Wednesday, April 3, 2024

The Logic Of Illogicality

I have a vision of life, and try to find equivalents for it in coin-operated machines, which often leave me feeling coconut. Even the hills are monologues whose wooded temples cry out for Apollinaire. The fights and conversations beyond the museum are a play about religion. I always keep a pattern handy in case of chaos. I occupy a zone of impartial ups and downs. By nothingness I mean the thing that nothing is. Everything that is not a thing becomes a thing by the quintessence of its qualia, its atoms & molecules, hardware & context. I drilled a parable in the waiting room. Several of the watercolors weren’t bad. I felt jolted into some new reality. My ascension began at 5 a.m. when I was delivering newspapers and saw my feet leave the ground. And as I approached the stratosphere, I could hear it: the chatter of meat arriving in heaven.
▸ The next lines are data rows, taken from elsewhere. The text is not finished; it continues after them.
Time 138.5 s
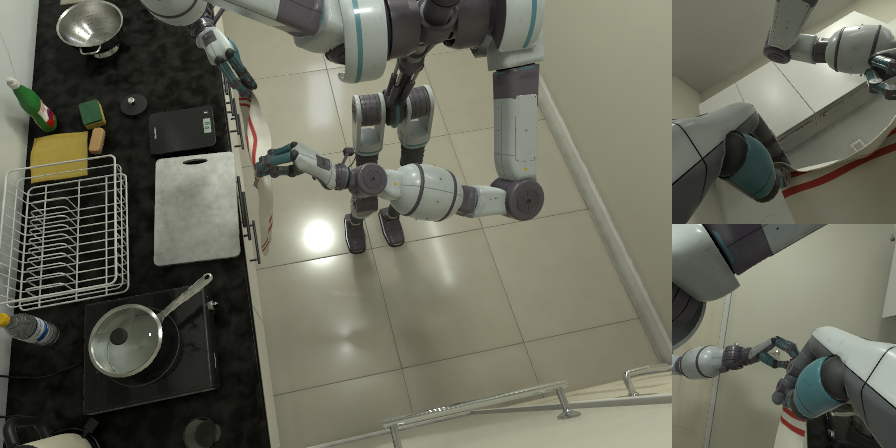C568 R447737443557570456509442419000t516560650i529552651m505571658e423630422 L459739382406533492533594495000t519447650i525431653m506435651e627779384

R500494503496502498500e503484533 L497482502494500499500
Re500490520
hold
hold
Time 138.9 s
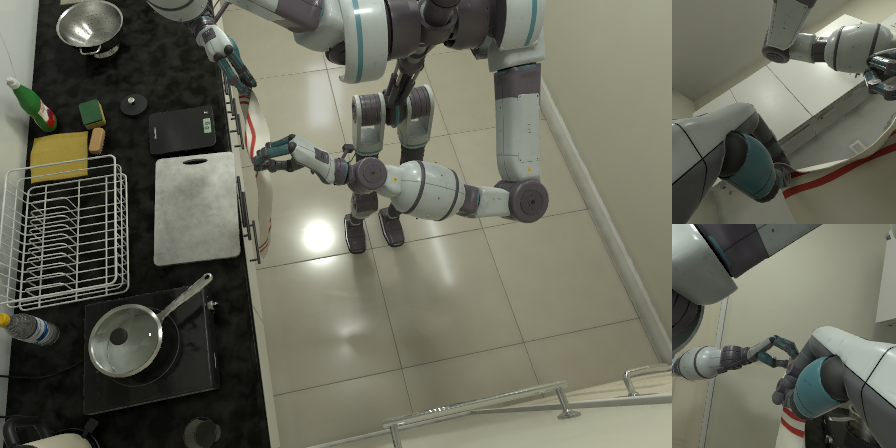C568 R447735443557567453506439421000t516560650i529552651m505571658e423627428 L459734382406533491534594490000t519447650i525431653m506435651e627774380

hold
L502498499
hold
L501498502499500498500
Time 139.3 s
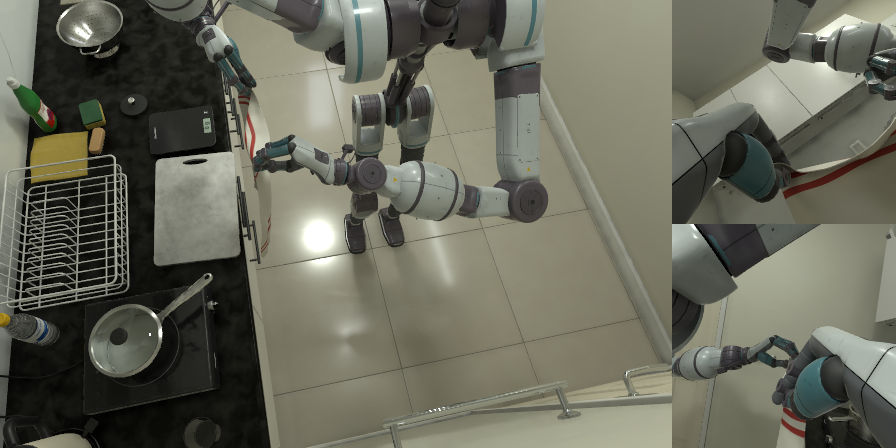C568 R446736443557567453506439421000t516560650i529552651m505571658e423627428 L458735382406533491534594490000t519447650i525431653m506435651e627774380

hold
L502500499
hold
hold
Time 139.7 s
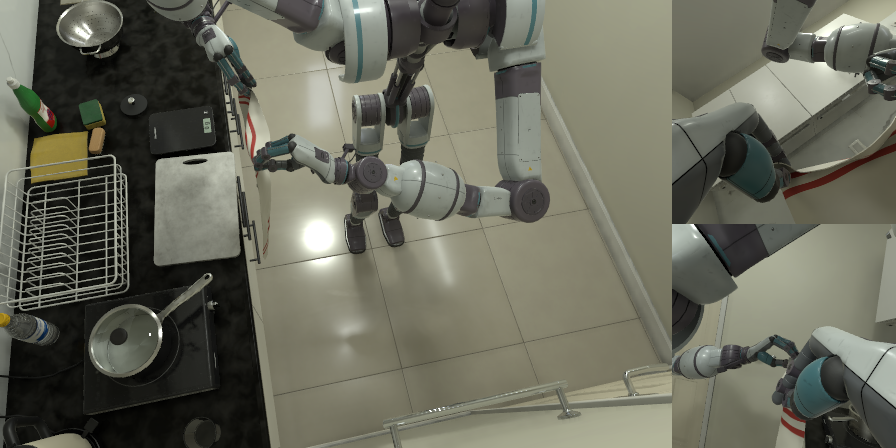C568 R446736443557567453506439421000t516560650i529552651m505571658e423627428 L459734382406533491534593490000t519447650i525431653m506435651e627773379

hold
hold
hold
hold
I learned to appreciate logic when the world broke apart. But I was so unfamiliar with its use that I'm not sure it was logic I was employing but something else that looked like logic, a legal loophole, perhaps, or a carefully calculated verisimilitude. Or maybe it was simply wishful thinking. We’re all delusional now. We’re doomed to spend our remaining years in a carnival funhouse. Knock a noise into astonishment and the outcome will be gravy. This is how impressionism began. Paint tubes and attitude. Justice will not be served until those who are unaffected are as outraged as those who are. Said Benjamin Franklin. Who invented the Franklin stove, urinary catheter, glass harmonica and bifocals. I found him stumbling around in a prose poem once. He’d tripped over a metonym and landed on a metaphor. I helped him up and he thanked me. What are you up to, I asked. I’m looking for some logic, but this appears to be the wrong address. It’s the right address, I said, but the wrong altitude. Welcome to Laputa. 
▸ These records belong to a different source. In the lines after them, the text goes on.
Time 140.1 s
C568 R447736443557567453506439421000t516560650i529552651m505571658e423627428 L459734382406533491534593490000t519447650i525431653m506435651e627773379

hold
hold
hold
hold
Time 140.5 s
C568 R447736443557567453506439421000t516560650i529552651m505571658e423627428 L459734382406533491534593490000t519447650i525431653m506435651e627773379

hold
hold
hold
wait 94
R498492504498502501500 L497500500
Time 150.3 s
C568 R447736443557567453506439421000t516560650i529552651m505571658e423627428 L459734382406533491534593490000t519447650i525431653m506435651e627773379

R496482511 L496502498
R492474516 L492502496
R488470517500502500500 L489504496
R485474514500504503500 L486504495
Logic is inadequate to tackle the problems of existence. Logic cannot explain a suicide or a coincidence. What logic can do is bring consistency to one’s thinking. But consistency does little to help thinking to think it’s thinking when it’s thinking in knots and columbines, like a physicist on a mountain meadow in the Swiss Alps trying to make sense of a poem by Percy Bysshe Shelley. Consistency is a dead end. It only exacerbates the quiver of the quixotic. It’s a lot like Kinbane Castle in Northern Ireland. It sits on a raggedy old rock confronting the batterings of the North Atlantic simply because this is where it happens to be, empty of people, empty of service, empty of purpose. But a defense, nevertheless. A defense against oblivion. A defense against utility. A defense against utopia. Every defense needs a defense. Defending the defenseless against the undefendable can be a questionable employment of time & resource, but a noble one.

Logic is at its most logical when it’s illogical. The logic of this is tablespoons. Think about the curvature and backdrop. The context and shoes. Is there a cowboy singing and playing guitar on a horse? If so, then the heliotrope is worth the strain, and the banana split is worth the calories.  There is, curiously, a fertile inconsistency to our opinions concerning X-rays. They’re a miracle of electromagnetic radiation, but all they reveal are bones. The logic of this is based on an understanding of French impressionism. One must wrestle the symptom to find the apparition. Every disease has a signature handle. Rheumatism, tourism, fauvism. I’ve been diagnosed with incurable logorrhea. I feel like an evergreen. All my needles are turning red, and when the wind shifts, I feel as if I could touch the pallor of calamity. But my sap is amber, & there’s logic in it.